We can just provide a ThreadPool in Loop.Options for file I/O, as we’ve seen before:
pub const Options = struct { entries: u32 = 256, thread_pool: ?*xev.ThreadPool = null, };
Backend specifics
This section only documents deltas from Core loop model. If something isn’t mentioned, it follow Core. Be advised: some parts may be redundant. Nevertheless, I included them anyway to emphasize some technical details for my own understanding. If you’re just using libxev, you can skip this. This section explores internals for those curious about how completions map to OS primitives.
1. Accepts requests (completions)
You enqueue work by handing a Completion to the loop. The loop marks it and either places it into a user-space FIFO or directly prepares a kernel submission. This is the same idea across backends, but mechanics vary:
// kqueue.zig
// mark "adding", then user FIFO
pub fn add(self: *Loop, completion: *Completion) void {
// If this is a cancellation, we special case it and add it to
// a separate queue so we can handle them first.

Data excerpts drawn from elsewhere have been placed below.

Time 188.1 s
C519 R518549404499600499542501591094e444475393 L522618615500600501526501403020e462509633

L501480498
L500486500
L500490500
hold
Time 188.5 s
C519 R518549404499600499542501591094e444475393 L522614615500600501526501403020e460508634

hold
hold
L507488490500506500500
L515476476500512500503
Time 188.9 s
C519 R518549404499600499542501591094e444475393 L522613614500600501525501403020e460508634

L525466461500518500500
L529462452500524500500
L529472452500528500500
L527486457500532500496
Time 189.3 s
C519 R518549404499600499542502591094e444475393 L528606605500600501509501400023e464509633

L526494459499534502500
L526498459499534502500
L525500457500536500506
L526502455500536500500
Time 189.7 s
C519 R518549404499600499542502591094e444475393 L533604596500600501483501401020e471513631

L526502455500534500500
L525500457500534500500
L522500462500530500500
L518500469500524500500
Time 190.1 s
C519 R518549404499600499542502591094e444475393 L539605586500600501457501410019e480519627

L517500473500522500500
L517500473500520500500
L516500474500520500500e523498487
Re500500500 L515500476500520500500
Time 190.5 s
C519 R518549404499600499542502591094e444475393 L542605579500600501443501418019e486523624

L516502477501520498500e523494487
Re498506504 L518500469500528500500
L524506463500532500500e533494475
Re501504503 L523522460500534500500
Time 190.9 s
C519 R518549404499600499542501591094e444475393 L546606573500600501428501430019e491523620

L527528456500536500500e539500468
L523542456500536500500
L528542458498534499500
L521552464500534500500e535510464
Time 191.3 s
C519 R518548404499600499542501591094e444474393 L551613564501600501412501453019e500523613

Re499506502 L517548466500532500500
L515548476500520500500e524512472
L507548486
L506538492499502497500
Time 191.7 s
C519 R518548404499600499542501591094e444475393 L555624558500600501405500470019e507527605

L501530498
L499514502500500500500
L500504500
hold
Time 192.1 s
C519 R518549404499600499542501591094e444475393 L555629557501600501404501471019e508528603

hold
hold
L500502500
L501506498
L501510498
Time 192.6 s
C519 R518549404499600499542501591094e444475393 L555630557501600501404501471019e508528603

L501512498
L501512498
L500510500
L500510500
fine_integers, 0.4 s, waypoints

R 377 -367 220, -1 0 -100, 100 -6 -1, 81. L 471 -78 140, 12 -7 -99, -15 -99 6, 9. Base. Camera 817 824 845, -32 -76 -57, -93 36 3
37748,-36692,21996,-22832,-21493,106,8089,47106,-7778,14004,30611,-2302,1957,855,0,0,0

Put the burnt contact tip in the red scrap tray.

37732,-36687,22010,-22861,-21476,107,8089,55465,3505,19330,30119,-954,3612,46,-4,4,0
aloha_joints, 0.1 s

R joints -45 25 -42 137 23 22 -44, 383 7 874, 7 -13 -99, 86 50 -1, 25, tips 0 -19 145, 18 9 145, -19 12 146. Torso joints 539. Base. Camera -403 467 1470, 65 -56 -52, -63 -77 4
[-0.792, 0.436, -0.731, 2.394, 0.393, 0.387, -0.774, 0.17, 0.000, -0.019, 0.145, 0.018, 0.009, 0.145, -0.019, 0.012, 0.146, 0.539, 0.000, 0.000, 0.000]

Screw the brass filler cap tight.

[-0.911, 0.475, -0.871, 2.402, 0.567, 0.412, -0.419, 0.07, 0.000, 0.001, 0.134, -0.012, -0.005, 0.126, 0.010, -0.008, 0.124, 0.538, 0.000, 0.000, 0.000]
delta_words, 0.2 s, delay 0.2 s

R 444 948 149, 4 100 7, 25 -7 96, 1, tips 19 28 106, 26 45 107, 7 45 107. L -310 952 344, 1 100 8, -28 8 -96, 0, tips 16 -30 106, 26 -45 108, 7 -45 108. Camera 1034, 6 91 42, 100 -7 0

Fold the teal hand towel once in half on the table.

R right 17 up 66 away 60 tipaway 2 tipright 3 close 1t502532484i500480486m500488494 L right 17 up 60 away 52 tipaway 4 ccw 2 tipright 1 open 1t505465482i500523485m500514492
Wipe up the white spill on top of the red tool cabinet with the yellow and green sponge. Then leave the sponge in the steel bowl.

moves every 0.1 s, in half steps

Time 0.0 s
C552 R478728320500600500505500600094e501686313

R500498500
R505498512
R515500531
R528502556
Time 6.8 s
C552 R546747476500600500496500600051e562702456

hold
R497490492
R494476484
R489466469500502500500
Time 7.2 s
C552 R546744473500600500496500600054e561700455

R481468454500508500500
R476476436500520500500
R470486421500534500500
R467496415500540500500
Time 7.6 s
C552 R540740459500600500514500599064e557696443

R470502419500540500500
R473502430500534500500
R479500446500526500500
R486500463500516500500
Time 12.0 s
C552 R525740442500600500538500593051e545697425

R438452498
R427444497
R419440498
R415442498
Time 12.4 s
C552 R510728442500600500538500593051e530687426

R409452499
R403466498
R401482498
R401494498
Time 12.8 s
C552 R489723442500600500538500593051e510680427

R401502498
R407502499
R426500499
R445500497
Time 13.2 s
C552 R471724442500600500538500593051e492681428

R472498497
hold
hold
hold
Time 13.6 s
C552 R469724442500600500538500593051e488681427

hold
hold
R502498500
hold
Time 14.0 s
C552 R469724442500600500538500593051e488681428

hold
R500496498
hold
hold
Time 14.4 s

if (completion.op == .cancel) {
assert(!self.start(completion, undefined));
return;
}
// We just add the completion to the queue. Failures can happen
// at submission or tick time.
completion.flags.state = .adding;
self.submissions.push(completion);
}
// iouring.zig
// mark "active", try SQE. if full, user FIFO
pub fn add(self: *Loop, completion: *Completion) void { self.add_(completion, false); }
...
completion.flags.state = .active;
const sqe = self.ring.get_sqe() catch |err| switch (err) {
error.SubmissionQueueFull => { self.submissions.push(completion); return; },
};
self.active += 1;
2. Turns requests into kernel registrations or immediate actions
The loop inspects the operation and chooses one of: register with kernel poller, schedule a timer, request cancellation, offload to thread pool, or resolve immediately via a syscall. From what I’ve seen, this decision is explicit in kqueue and iouring, I didn’t check if it is like that in all backends but I imagine so.
// iouring.zig
// Setup the submission depending on the operation
switch (completion.op) {
// Do nothing with noop completions.
.noop => {
completion.flags.state = .dead;
self.active -= 1;
return;
},
.accept => |*v| sqe.prep_accept(
v.socket,
&v.addr,
&v.addr_size,
v.flags,
),
.close => |v| sqe.prep_close(v.fd),
.connect => |*v| sqe.prep_connect(
v.socket,
&v.addr.any,
v.addr.getOsSockLen(),
),
.poll => |v| sqe.prep_poll_add(v.fd, v.events),
.read => |*v| switch (v.buffer) {
.array => |*buf| sqe.prep_read(
v.fd,
buf,
// offset is a u64 but if the value is -1 then it uses
// the offset in the fd.
@bitCast(@as(i64, -1)),
),
.slice => |buf| sqe.prep_read(
v.fd,
buf,
// offset is a u64 but if the value is -1 then it uses
// the offset in the fd.
@bitCast(@as(i64, -1)),
),
},
.pread => |*v| switch (v.buffer) {
.array => |*buf| sqe.prep_read(
v.fd,
buf,
v.offset,
),
.slice => |buf| sqe.prep_read(
v.fd,
buf,
v.offset,
),
},
.recv => |*v| switch (v.buffer) {
.array => |*buf| sqe.prep_recv(
v.fd,
buf,
0,
),
.slice => |buf| sqe.prep_recv(
v.fd,
buf,
0,
),
},
.recvmsg => |*v| {
sqe.prep_recvmsg(
v.fd,
v.msghdr,
0,
);
},
.send => |*v| switch (v.buffer) {
.array => |*buf| sqe.prep_send(
v.fd,
buf.array[0..buf.len],
0,
),
.slice => |buf| sqe.prep_send(
v.fd,
buf,
0,
),
},
// ...
3. Drives them to completion
The loop submits pending changes and then blocks (or not) until at least one completion is ready. The kernel reports completed work.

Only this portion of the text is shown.